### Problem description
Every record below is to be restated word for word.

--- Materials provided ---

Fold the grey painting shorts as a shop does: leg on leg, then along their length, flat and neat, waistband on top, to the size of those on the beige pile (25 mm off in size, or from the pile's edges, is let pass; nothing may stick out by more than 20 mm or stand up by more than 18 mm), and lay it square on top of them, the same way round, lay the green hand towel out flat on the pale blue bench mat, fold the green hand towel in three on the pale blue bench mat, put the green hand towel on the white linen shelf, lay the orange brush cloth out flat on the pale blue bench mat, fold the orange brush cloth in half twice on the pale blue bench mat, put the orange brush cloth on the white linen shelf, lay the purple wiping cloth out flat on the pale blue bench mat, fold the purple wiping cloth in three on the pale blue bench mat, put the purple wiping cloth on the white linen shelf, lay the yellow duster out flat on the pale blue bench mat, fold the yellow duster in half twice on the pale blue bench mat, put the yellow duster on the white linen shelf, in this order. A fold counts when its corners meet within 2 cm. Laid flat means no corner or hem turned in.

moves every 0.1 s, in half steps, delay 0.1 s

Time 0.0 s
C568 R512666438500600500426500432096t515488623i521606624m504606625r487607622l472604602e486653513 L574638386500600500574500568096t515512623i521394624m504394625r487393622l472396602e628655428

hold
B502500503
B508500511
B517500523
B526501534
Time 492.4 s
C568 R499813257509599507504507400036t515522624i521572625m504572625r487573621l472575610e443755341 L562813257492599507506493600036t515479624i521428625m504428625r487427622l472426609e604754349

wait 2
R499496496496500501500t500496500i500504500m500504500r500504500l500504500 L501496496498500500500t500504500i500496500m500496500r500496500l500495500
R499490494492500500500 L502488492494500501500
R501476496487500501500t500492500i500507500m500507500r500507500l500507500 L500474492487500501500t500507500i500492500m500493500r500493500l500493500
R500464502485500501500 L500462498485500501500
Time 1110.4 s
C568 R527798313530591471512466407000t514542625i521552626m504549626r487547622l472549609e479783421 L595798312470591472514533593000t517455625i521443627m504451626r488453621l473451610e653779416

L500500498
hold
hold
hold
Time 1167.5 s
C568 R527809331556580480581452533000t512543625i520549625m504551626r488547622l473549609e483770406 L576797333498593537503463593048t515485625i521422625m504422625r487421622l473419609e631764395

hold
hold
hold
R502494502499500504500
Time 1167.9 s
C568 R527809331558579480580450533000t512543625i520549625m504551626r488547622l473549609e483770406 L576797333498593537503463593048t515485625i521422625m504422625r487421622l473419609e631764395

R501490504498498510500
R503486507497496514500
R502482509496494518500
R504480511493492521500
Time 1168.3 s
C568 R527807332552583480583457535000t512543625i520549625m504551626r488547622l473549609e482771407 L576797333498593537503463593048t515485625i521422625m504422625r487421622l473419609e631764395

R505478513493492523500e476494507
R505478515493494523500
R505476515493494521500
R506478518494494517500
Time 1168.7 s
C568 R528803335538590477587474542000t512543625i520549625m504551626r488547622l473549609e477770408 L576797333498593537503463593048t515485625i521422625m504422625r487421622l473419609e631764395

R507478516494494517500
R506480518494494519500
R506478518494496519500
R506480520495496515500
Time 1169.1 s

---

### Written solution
Fold the grey painting shorts as a shop does: leg on leg, then along their length, flat and neat, waistband on top, to the size of those on the beige pile (25 mm off in size, or from the pile's edges, is let pass; nothing may stick out by more than 20 mm or stand up by more than 18 mm), and lay it square on top of them, the same way round, lay the green hand towel out flat on the pale blue bench mat, fold the green hand towel in three on the pale blue bench mat, put the green hand towel on the white linen shelf, lay the orange brush cloth out flat on the pale blue bench mat, fold the orange brush cloth in half twice on the pale blue bench mat, put the orange brush cloth on the white linen shelf, lay the purple wiping cloth out flat on the pale blue bench mat, fold the purple wiping cloth in three on the pale blue bench mat, put the purple wiping cloth on the white linen shelf, lay the yellow duster out flat on the pale blue bench mat, fold the yellow duster in half twice on the pale blue bench mat, put the yellow duster on the white linen shelf, in this order. A fold counts when its corners meet within 2 cm. Laid flat means no corner or hem turned in.

moves every 0.1 s, in half steps, delay 0.1 s

Time 0.0 s
C568 R512666438500600500426500432096t515488623i521606624m504606625r487607622l472604602e486653513 L574638386500600500574500568096t515512623i521394624m504394625r487393622l472396602e628655428

hold
B502500503
B508500511
B517500523
B526501534
Time 492.4 s
C568 R499813257509599507504507400036t515522624i521572625m504572625r487573621l472575610e443755341 L562813257492599507506493600036t515479624i521428625m504428625r487427622l472426609e604754349

wait 2
R499496496496500501500t500496500i500504500m500504500r500504500l500504500 L501496496498500500500t500504500i500496500m500496500r500496500l500495500
R499490494492500500500 L502488492494500501500
R501476496487500501500t500492500i500507500m500507500r500507500l500507500 L500474492487500501500t500507500i500492500m500493500r500493500l500493500
R500464502485500501500 L500462498485500501500
Time 1110.4 s
C568 R527798313530591471512466407000t514542625i521552626m504549626r487547622l472549609e479783421 L595798312470591472514533593000t517455625i521443627m504451626r488453621l473451610e653779416

L500500498
hold
hold
hold
Time 1167.5 s
C568 R527809331556580480581452533000t512543625i520549625m504551626r488547622l473549609e483770406 L576797333498593537503463593048t515485625i521422625m504422625r487421622l473419609e631764395

hold
hold
hold
R502494502499500504500
Time 1167.9 s
C568 R527809331558579480580450533000t512543625i520549625m504551626r488547622l473549609e483770406 L576797333498593537503463593048t515485625i521422625m504422625r487421622l473419609e631764395

R501490504498498510500
R503486507497496514500
R502482509496494518500
R504480511493492521500
Time 1168.3 s
C568 R527807332552583480583457535000t512543625i520549625m504551626r488547622l473549609e482771407 L576797333498593537503463593048t515485625i521422625m504422625r487421622l473419609e631764395

R505478513493492523500e476494507
R505478515493494523500
R505476515493494521500
R506478518494494517500
Time 1168.7 s
C568 R528803335538590477587474542000t512543625i520549625m504551626r488547622l473549609e477770408 L576797333498593537503463593048t515485625i521422625m504422625r487421622l473419609e631764395

R507478516494494517500
R506480518494494519500
R506478518494496519500
R506480520495496515500
Time 1169.1 s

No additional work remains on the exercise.